Final answer:
Compressional stress is associated with folds at convergent boundaries, tensional stress leads to normal faults at divergent boundaries, and shear stress is related to strike-slip faults at transform boundaries.
Step-by-step explanation:
To which stress, strain, structure, and plate boundary are correctly matched can be complex as it requires specific examples, but more generally, compressional stress is associated with fold structures like anticlines and synclines and is commonly found at convergent boundaries; tensional stress leads to faults like normal faults and is typically seen at divergent boundaries; and shear stress is related to strike-slip faults which are characteristic of transform boundaries.

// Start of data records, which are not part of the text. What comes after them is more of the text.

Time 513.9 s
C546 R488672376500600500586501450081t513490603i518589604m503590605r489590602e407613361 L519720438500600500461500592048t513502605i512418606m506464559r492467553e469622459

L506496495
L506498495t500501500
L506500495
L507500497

Plate boundaries are regions where two tectonic plates meet. The stress applied at these boundaries, caused by the movement of the plates, influences the structure of the Earth's crust. At convergent plate boundaries, plates move towards each other, creating compressional stress, which can result in the folding of rocks into anticlines and synclines or even the creation of mountains through orogeny. Divergent plate boundaries, where plates move apart, induce tensional stress that can cause the crust to thin and break, forming normal faults. Meanwhile, a transform plate boundary, characterized by plates sliding horizontally past each other, generates shear stress leading to the development of strike-slip faults. Each type of stress affects the rock in different ways, resulting in various geologic structures that provide us clues about the history of tectonic activities.